The U.S. Birthrate Has Dropped again, the Pandemic May Be Accelerating the Decline.

The birthrate declined for the sixth straight year in 2020, the federal government reported on Wednesday, early evidence that the coronavirus pandemic accelerated a trend among American women of delaying pregnancy, according to The New York Times.

Early in the pandemic, there was speculation that the major changes in the life of American families could lead to a recovery in the birthrate, as couples hunkered down together. In fact, they appeared to have had the opposite effect: Births were down most sharply at the end of the year, when babies conceived at the start of the pandemic would have been born.

Births declined by about 8 percent in December compared with the same month the year before, a monthly breakdown of government data showed. December had the largest decline of any month. Over the entire year, births declined by 4 percent, the data showed.

There were 3,605,201 births in the United States last year, the lowest number since 1979. The birthrate — measured as the number of babies per thousand women ages 15 to 44 — has fallen by about 19 percent since its recent peak in 2007.

The declining birthrate is just one piece of America’s shifting demographic picture. Combined with a substantial leveling-off of immigration, and rising deaths, the country’s population over the past decade expanded at the second-slowest rate since the government started counting in the 18th century. The pandemic, which pushed the death rate higher and the birthrate even lower, appears to have deepened that trend.

Kenneth Johnson, a demographer at the University of New Hampshire, has calculated that together with the rise in deaths — up by about 18 percent from 2019 — the drop in births is contributing to the aging of the American population: A total of 25 states had more deaths than births last year, Dr. Johnson said, up from five at the end of 2019.

“The birthrate is the lowest it’s ever been,” he said. “At some point the question is going to be: The women who delayed having babies, are they ever going to have them? If they don’t, that’s a permanent notch in the American births structure.”

Births declined across all age groups in 2020, except among women in their late 40s and girls in their early teens, groups that were tiny fractions of total births. The birthrate was down by 8 percent among teenagers, compared with 2019, and by 6 percent among women ages 20 to 24. The rate among women in their early 20s is down by 40 percent since 2007, the government said. Teenagers have had the sharpest decline, down by 63 percent since 2007, the data showed.

That is a dramatic change from several decades ago, when rates of unintended pregnancy were high, particularly among teenagers, and American women tended to have babies earlier and more frequently than women in much of Europe. Today the average age at first birth is 27, up substantially from 23 in 2010.

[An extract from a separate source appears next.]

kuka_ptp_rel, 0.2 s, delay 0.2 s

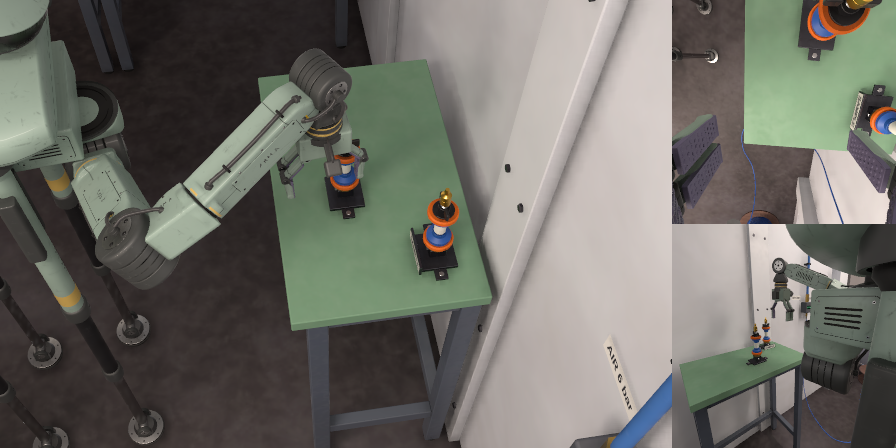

It is only recently that parenthood has been considered a choice at all. Caroline Sten Hartnett, a sociologist at the University of South Carolina, pointed out that before the advent of birth control pills on a national scale, in the late 1960s, women had much less control over their fertility. In 1950, they had, on average, three children.

At today’s rates, women have around 1.6, a level that demographers call “below replacement” because it signals that today’s generation of parents may be producing a generation of children smaller than itself.

That the rate has gone down is not necessarily bad, Dr. Hartnett said. One factor driving the decline is a drop in unintended pregnancies, and some people may simply be delaying childbearing to older ages. In other words, some share of American women may eventually have the number of children they want, but simply at later ages.

“It could be good news if women feel like they have more control over their fertility,” she said. “But it is not good news if having a child is just becoming harder than it was because jobs are more precarious, and families just can’t make it work in a minimally functional way.”